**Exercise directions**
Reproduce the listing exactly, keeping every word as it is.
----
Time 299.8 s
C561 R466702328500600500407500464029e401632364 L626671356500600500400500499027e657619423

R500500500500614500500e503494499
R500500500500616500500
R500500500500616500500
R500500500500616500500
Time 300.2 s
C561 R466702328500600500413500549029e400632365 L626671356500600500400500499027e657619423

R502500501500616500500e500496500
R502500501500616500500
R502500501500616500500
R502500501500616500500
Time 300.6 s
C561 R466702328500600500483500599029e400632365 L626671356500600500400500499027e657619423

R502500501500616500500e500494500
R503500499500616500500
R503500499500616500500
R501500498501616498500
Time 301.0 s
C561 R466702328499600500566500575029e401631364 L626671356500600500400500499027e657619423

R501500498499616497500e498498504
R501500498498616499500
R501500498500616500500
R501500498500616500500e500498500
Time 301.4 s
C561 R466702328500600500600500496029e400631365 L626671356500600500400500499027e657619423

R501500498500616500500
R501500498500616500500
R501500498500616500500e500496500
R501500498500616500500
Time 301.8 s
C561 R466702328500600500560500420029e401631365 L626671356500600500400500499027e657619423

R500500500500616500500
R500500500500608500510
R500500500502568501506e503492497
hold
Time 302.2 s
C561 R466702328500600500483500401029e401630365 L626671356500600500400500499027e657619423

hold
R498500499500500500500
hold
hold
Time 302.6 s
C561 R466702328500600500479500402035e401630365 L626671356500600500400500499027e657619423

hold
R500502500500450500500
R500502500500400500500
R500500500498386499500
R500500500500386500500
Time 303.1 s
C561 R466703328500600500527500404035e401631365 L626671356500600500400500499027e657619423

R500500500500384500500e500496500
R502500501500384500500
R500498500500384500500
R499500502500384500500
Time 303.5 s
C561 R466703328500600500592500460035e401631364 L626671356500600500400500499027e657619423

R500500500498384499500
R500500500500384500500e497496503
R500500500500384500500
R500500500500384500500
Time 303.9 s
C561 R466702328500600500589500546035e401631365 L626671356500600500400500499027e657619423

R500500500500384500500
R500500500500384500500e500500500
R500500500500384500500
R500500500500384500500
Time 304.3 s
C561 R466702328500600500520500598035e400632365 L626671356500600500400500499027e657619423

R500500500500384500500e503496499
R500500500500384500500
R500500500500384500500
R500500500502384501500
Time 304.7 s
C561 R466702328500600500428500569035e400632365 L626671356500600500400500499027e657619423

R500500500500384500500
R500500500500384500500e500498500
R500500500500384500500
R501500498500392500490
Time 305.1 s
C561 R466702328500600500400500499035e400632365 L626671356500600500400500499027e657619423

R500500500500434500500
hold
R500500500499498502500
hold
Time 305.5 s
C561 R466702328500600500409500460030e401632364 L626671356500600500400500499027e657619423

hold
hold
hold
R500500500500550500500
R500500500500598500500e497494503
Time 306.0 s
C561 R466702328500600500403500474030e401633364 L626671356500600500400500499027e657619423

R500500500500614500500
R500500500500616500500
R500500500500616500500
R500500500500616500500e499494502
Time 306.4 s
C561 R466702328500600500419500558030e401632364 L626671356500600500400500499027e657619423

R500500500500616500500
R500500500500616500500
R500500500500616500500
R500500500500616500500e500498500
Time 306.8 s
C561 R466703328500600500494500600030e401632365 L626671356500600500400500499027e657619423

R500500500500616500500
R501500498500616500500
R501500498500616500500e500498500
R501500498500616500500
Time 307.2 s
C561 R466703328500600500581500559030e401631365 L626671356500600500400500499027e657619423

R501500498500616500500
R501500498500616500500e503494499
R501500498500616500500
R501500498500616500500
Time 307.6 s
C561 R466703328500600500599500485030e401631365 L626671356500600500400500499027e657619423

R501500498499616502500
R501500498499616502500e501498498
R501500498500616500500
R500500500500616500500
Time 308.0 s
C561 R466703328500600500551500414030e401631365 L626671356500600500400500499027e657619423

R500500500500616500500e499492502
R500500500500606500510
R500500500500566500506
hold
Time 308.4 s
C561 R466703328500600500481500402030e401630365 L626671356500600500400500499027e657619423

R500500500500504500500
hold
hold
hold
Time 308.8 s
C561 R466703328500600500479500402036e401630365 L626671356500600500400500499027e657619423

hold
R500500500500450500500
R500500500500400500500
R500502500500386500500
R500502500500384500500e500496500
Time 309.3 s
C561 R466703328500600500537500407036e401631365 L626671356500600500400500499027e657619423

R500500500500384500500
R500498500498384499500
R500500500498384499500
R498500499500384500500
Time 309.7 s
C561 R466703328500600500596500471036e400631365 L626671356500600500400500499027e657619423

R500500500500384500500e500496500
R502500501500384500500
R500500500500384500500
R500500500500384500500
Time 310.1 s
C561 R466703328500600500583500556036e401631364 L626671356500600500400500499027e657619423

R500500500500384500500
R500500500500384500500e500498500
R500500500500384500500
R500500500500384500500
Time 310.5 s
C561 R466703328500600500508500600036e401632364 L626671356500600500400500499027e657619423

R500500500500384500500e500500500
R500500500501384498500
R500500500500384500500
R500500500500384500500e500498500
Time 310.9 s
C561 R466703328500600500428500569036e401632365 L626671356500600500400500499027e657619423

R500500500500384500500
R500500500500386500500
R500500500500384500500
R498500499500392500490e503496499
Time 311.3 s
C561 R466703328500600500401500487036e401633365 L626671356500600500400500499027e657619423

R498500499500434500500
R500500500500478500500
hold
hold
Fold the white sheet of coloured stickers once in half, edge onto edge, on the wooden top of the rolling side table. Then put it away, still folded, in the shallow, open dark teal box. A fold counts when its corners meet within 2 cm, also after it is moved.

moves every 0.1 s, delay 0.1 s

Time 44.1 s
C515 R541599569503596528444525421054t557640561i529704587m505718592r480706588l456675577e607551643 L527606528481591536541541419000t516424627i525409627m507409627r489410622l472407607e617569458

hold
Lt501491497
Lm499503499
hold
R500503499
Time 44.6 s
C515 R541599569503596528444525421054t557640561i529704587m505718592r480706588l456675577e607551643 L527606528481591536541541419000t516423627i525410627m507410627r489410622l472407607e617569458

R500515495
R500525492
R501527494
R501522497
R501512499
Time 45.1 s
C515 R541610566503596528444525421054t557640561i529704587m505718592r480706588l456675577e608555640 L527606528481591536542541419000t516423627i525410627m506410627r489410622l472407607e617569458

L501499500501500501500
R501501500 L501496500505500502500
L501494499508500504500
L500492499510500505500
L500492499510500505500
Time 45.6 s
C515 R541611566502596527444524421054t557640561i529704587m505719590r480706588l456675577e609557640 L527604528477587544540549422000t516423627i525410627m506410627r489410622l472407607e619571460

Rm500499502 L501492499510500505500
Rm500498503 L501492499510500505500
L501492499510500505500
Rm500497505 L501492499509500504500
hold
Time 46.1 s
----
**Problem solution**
Time 299.8 s
C561 R466702328500600500407500464029e401632364 L626671356500600500400500499027e657619423

R500500500500614500500e503494499
R500500500500616500500
R500500500500616500500
R500500500500616500500
Time 300.2 s
C561 R466702328500600500413500549029e400632365 L626671356500600500400500499027e657619423

R502500501500616500500e500496500
R502500501500616500500
R502500501500616500500
R502500501500616500500
Time 300.6 s
C561 R466702328500600500483500599029e400632365 L626671356500600500400500499027e657619423

R502500501500616500500e500494500
R503500499500616500500
R503500499500616500500
R501500498501616498500
Time 301.0 s
C561 R466702328499600500566500575029e401631364 L626671356500600500400500499027e657619423

R501500498499616497500e498498504
R501500498498616499500
R501500498500616500500
R501500498500616500500e500498500
Time 301.4 s
C561 R466702328500600500600500496029e400631365 L626671356500600500400500499027e657619423

R501500498500616500500
R501500498500616500500
R501500498500616500500e500496500
R501500498500616500500
Time 301.8 s
C561 R466702328500600500560500420029e401631365 L626671356500600500400500499027e657619423

R500500500500616500500
R500500500500608500510
R500500500502568501506e503492497
hold
Time 302.2 s
C561 R466702328500600500483500401029e401630365 L626671356500600500400500499027e657619423

hold
R498500499500500500500
hold
hold
Time 302.6 s
C561 R466702328500600500479500402035e401630365 L626671356500600500400500499027e657619423

hold
R500502500500450500500
R500502500500400500500
R500500500498386499500
R500500500500386500500
Time 303.1 s
C561 R466703328500600500527500404035e401631365 L626671356500600500400500499027e657619423

R500500500500384500500e500496500
R502500501500384500500
R500498500500384500500
R499500502500384500500
Time 303.5 s
C561 R466703328500600500592500460035e401631364 L626671356500600500400500499027e657619423

R500500500498384499500
R500500500500384500500e497496503
R500500500500384500500
R500500500500384500500
Time 303.9 s
C561 R466702328500600500589500546035e401631365 L626671356500600500400500499027e657619423

R500500500500384500500
R500500500500384500500e500500500
R500500500500384500500
R500500500500384500500
Time 304.3 s
C561 R466702328500600500520500598035e400632365 L626671356500600500400500499027e657619423

R500500500500384500500e503496499
R500500500500384500500
R500500500500384500500
R500500500502384501500
Time 304.7 s
C561 R466702328500600500428500569035e400632365 L626671356500600500400500499027e657619423

R500500500500384500500
R500500500500384500500e500498500
R500500500500384500500
R501500498500392500490
Time 305.1 s
C561 R466702328500600500400500499035e400632365 L626671356500600500400500499027e657619423

R500500500500434500500
hold
R500500500499498502500
hold
Time 305.5 s
C561 R466702328500600500409500460030e401632364 L626671356500600500400500499027e657619423

hold
hold
hold
R500500500500550500500
R500500500500598500500e497494503
Time 306.0 s
C561 R466702328500600500403500474030e401633364 L626671356500600500400500499027e657619423

R500500500500614500500
R500500500500616500500
R500500500500616500500
R500500500500616500500e499494502
Time 306.4 s
C561 R466702328500600500419500558030e401632364 L626671356500600500400500499027e657619423

R500500500500616500500
R500500500500616500500
R500500500500616500500
R500500500500616500500e500498500
Time 306.8 s
C561 R466703328500600500494500600030e401632365 L626671356500600500400500499027e657619423

R500500500500616500500
R501500498500616500500
R501500498500616500500e500498500
R501500498500616500500
Time 307.2 s
C561 R466703328500600500581500559030e401631365 L626671356500600500400500499027e657619423

R501500498500616500500
R501500498500616500500e503494499
R501500498500616500500
R501500498500616500500
Time 307.6 s
C561 R466703328500600500599500485030e401631365 L626671356500600500400500499027e657619423

R501500498499616502500
R501500498499616502500e501498498
R501500498500616500500
R500500500500616500500
Time 308.0 s
C561 R466703328500600500551500414030e401631365 L626671356500600500400500499027e657619423

R500500500500616500500e499492502
R500500500500606500510
R500500500500566500506
hold
Time 308.4 s
C561 R466703328500600500481500402030e401630365 L626671356500600500400500499027e657619423

R500500500500504500500
hold
hold
hold
Time 308.8 s
C561 R466703328500600500479500402036e401630365 L626671356500600500400500499027e657619423

hold
R500500500500450500500
R500500500500400500500
R500502500500386500500
R500502500500384500500e500496500
Time 309.3 s
C561 R466703328500600500537500407036e401631365 L626671356500600500400500499027e657619423

R500500500500384500500
R500498500498384499500
R500500500498384499500
R498500499500384500500
Time 309.7 s
C561 R466703328500600500596500471036e400631365 L626671356500600500400500499027e657619423

R500500500500384500500e500496500
R502500501500384500500
R500500500500384500500
R500500500500384500500
Time 310.1 s
C561 R466703328500600500583500556036e401631364 L626671356500600500400500499027e657619423

R500500500500384500500
R500500500500384500500e500498500
R500500500500384500500
R500500500500384500500
Time 310.5 s
C561 R466703328500600500508500600036e401632364 L626671356500600500400500499027e657619423

R500500500500384500500e500500500
R500500500501384498500
R500500500500384500500
R500500500500384500500e500498500
Time 310.9 s
C561 R466703328500600500428500569036e401632365 L626671356500600500400500499027e657619423

R500500500500384500500
R500500500500386500500
R500500500500384500500
R498500499500392500490e503496499
Time 311.3 s
C561 R466703328500600500401500487036e401633365 L626671356500600500400500499027e657619423

R498500499500434500500
R500500500500478500500
hold
hold
Fold the white sheet of coloured stickers once in half, edge onto edge, on the wooden top of the rolling side table. Then put it away, still folded, in the shallow, open dark teal box. A fold counts when its corners meet within 2 cm, also after it is moved.

moves every 0.1 s, delay 0.1 s

Time 44.1 s
C515 R541599569503596528444525421054t557640561i529704587m505718592r480706588l456675577e607551643 L527606528481591536541541419000t516424627i525409627m507409627r489410622l472407607e617569458

hold
Lt501491497
Lm499503499
hold
R500503499
Time 44.6 s
C515 R541599569503596528444525421054t557640561i529704587m505718592r480706588l456675577e607551643 L527606528481591536541541419000t516423627i525410627m507410627r489410622l472407607e617569458

R500515495
R500525492
R501527494
R501522497
R501512499
Time 45.1 s
C515 R541610566503596528444525421054t557640561i529704587m505718592r480706588l456675577e608555640 L527606528481591536542541419000t516423627i525410627m506410627r489410622l472407607e617569458

L501499500501500501500
R501501500 L501496500505500502500
L501494499508500504500
L500492499510500505500
L500492499510500505500
Time 45.6 s
C515 R541611566502596527444524421054t557640561i529704587m505719590r480706588l456675577e609557640 L527604528477587544540549422000t516423627i525410627m506410627r489410622l472407607e619571460

Rm500499502 L501492499510500505500
Rm500498503 L501492499510500505500
L501492499510500505500
Rm500497505 L501492499509500504500
hold
Time 46.1 s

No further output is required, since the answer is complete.